Short abstract
Background
Chronic rhinosinusitis is a difficult-to-treat disease that is often characterized by recurrent nasal polyp (NP) growth following surgical removal. The disease has been separated into distinct phenotypes based on cellular infiltrate or underlying physiological mechanisms. NPs are composed in part of an inflammatory cellular infiltrate, blood vessels, and a large amount of extracellular matrix (ECM). Despite the recognition of prominent ECM deposition, few studies have examined the components in detail and how they might differ with disease state.
Objective
The purpose of this study was to quantitate the expression of ECM components in NPs.
Methods
NPs were stained with pico-sirius red to determine total collagen content, and immunofluorescence was used to detect collagen I, collagen III, collagen IV, fibronectin, and laminin. Expression of each was quantitated and analyzed in relation to rhinosinusitis phenotype and separately as a function of polyp eosinophil number.
Results
When analyzed by phenotype, collagen I, collagen III, and fibronectin were expressed at the highest levels in noneosinophilic sinus disease. Collagen IV was not different among any groups, and its location was found predominately around vessels. When analyzed as a function of polyp eosinophil number, total collagen and collagen III showed a significant inverse correlation.
Conclusions
NP ECM composition differs with disease state with higher expression in cases where eosinophil levels are low. This suggests that in eosinophilic polyps there is a loss of matrix deposition either through break down or a failure to produce the essential components. Understanding these differences may identify new therapeutic targets.

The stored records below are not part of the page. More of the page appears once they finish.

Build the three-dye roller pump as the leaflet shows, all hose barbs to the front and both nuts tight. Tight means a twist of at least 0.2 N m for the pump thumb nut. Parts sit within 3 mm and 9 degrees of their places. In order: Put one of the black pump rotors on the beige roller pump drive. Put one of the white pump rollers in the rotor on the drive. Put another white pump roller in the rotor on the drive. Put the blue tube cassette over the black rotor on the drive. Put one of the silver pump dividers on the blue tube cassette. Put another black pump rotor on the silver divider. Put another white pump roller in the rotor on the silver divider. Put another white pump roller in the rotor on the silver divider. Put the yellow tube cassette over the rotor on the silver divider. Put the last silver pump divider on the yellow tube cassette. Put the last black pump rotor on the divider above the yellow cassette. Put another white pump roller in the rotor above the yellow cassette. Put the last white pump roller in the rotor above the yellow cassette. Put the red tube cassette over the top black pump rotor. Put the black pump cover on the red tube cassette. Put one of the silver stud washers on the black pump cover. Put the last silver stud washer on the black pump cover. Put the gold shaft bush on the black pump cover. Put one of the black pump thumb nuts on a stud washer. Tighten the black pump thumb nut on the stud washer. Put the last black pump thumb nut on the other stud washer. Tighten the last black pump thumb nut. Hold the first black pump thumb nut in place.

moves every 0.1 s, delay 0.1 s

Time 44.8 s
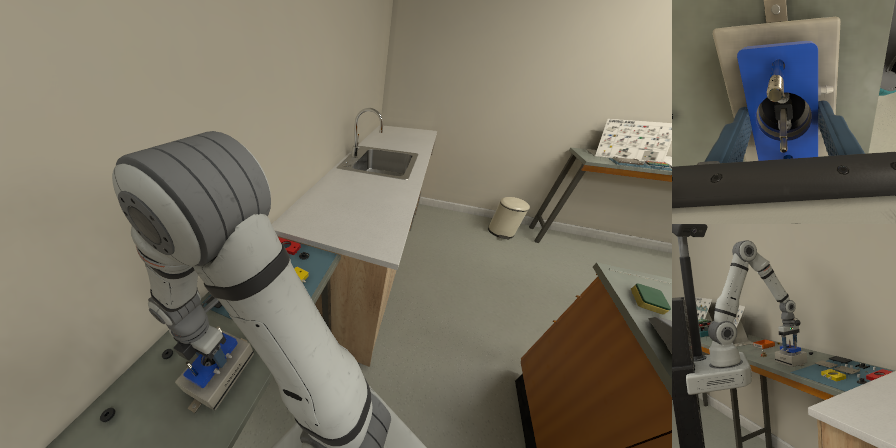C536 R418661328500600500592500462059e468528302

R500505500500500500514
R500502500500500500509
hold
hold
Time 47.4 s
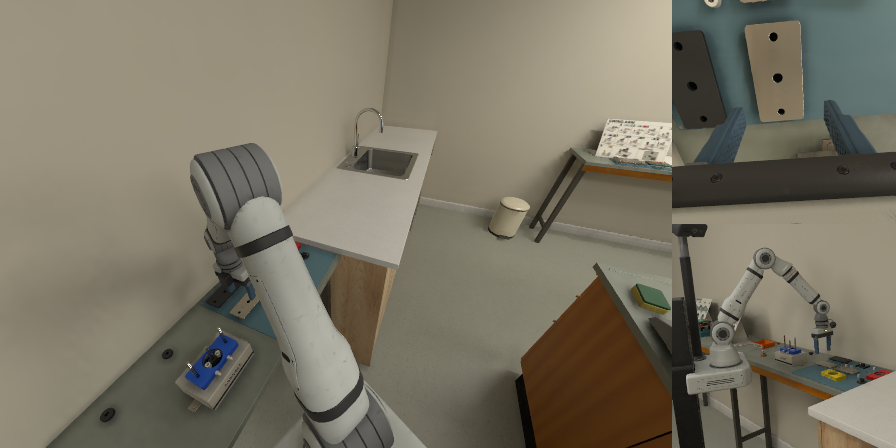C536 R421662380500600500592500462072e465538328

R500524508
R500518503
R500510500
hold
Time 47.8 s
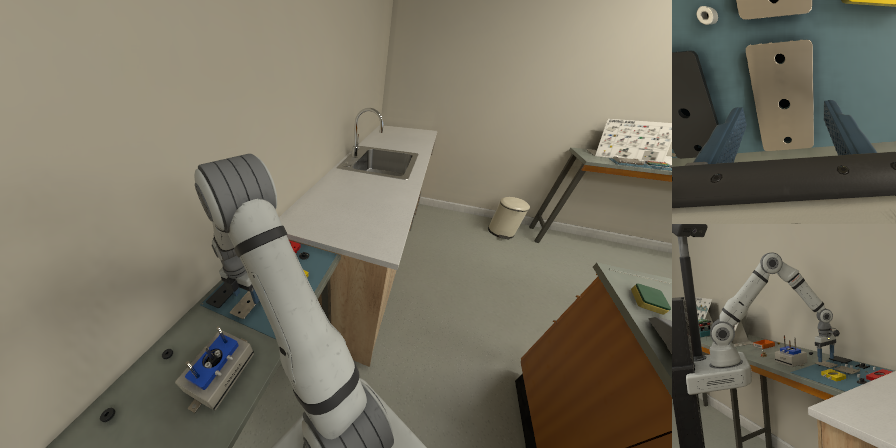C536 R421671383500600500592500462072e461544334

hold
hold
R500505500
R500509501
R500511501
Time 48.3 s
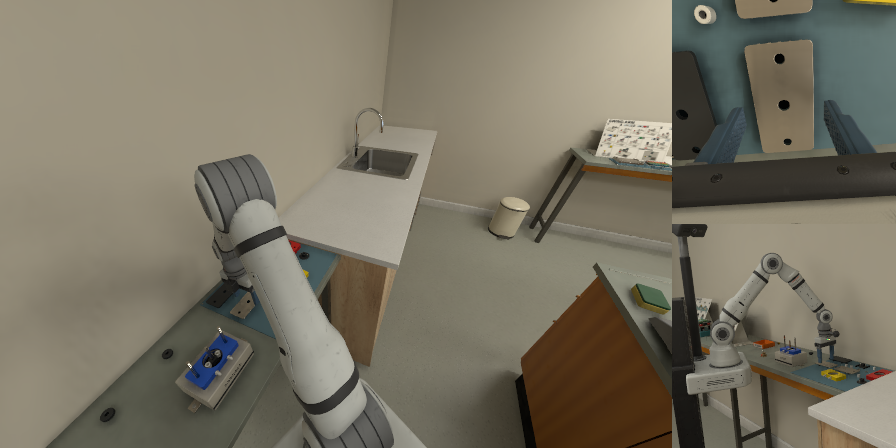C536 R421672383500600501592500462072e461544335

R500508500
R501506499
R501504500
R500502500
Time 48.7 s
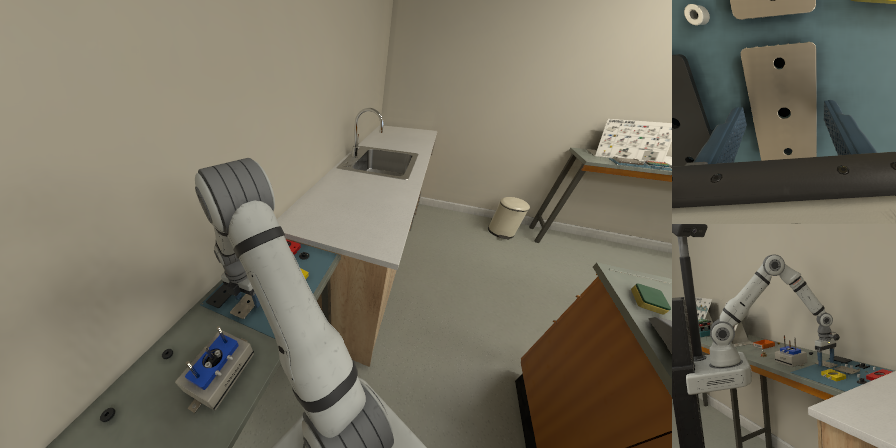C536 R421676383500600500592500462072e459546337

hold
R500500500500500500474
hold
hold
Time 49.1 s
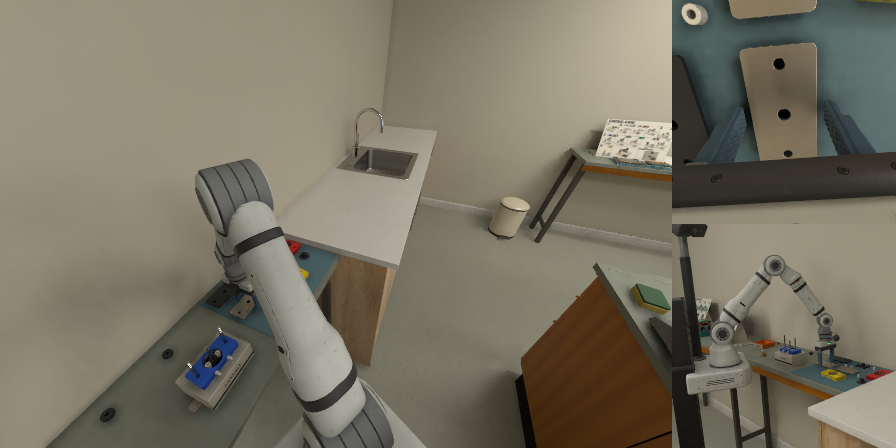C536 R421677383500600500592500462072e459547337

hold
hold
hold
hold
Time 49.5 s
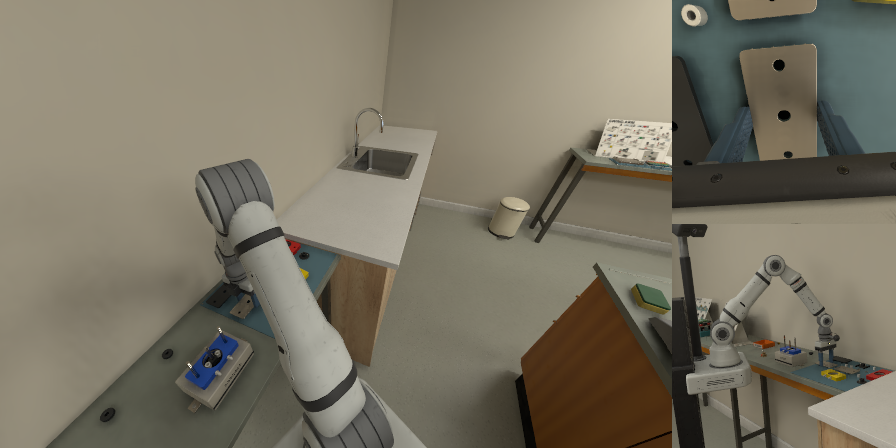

Keywords: aspirin-exacerbated respiratory disease, chronic rhinosinusitis, extracellular matrix, eosinophils, nasal polyps, collagen, fibronectin, laminin, allergic fungal sinusitis, vessels
Introduction
Chronic rhinosinusitis (CRS) is an increasingly important medical problem with a significant adverse impact on patient’s quality of life and well-being and for which current therapies often prove inadequate. Current guidelines divide CRS into 2 subsets defined by the presence or absence of nasal polyps (NPs): CRS with NP (CRSwNP) and CRS without NP (CRSsNP).1 Factors driving this distinction are the significant association between NPs and the presence of tissue eosinophilia.2,3 Although this trend is true in Western cultures, not all polyps have eosinophils, and in Asian populations, noneosinophilic or neutrophilic polyps are the dominant type.4,5 Ultimately, this leads to the questions regarding treatment and prognosis as to whether it is better to consider CRS as multiple diseases based on the inflammatory infiltrate or 2 diseases defined based upon the presence or absence of NPs. To answer these questions, better understanding of CRS phenotypes and the characteristics that distinguish them is needed.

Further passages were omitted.